The exercise is the following. Let $$(X,Y)$$ be a bi-variate normal vector with $$\mu=(2,3)$$ and covariance matrix $$\Sigma=\begin{pmatrix}1 & -2 \\ -2 & 4\end{pmatrix}.$$ What is the distribution of the random variable $$X+Y$$?

My try is: Consider the moment generating functions of $$X$$ and $$Y$$. Since $$\sigma_X^2=1$$, $$\sigma_Y^2=4$$, $$\mu_X=2$$ and $$\mu_Y=3$$, we have $$\varphi_X(t)=\exp(2t+\frac{t^2}{2})$$ $$\varphi_Y(t)=\exp(3t+2t^2).$$

Thus, $$\varphi_{X+Y}(t)=\varphi_X(t)\varphi_Y(t)=exp(5t+\frac{5t^2}{2}).$$

Hence, $$X+Y\sim N(5,5)$$ since the moment generating function of a normal r.v. is given by $$\varphi_X(t)=\exp(\mu_X t + \frac{\sigma_X^2 t^2}{2})$$.
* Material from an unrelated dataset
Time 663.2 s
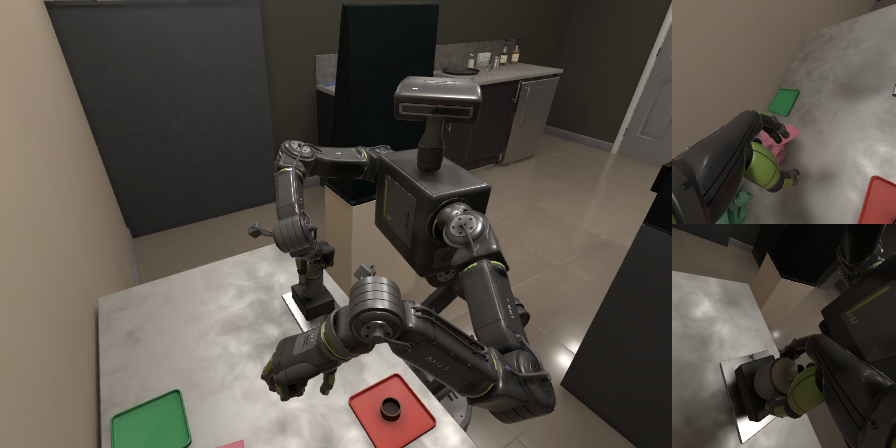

I am asking this because my teacher put as a solution $$X+Y\sim N(5,1)$$. Any feedback?

EDIT:

I think that we can not use $$\varphi_{X+Y}(t)=\varphi_X(t)\varphi_Y(t)$$ since $$X$$, $$Y$$ are not independent.

The variance of $$X+Y$$ is $$\operatorname{Var}(X)+\operatorname{Var}(Y)+2\operatorname{Cov}(X,Y)=1+4+2\times(-2)=1.$$ So $$N(5,1)$$ is correct. Your problem is the assertion $$\varphi_{X+Y}(t)=\varphi_X(t)\varphi_Y(t)$$ which doesn't work in this case because $$X$$ and $$Y$$ are dependent.
$$X+Y \sim N(\mu_x + \mu_y, \sigma_x^2 + \sigma_y^2 +2 \sigma_{x,y})$$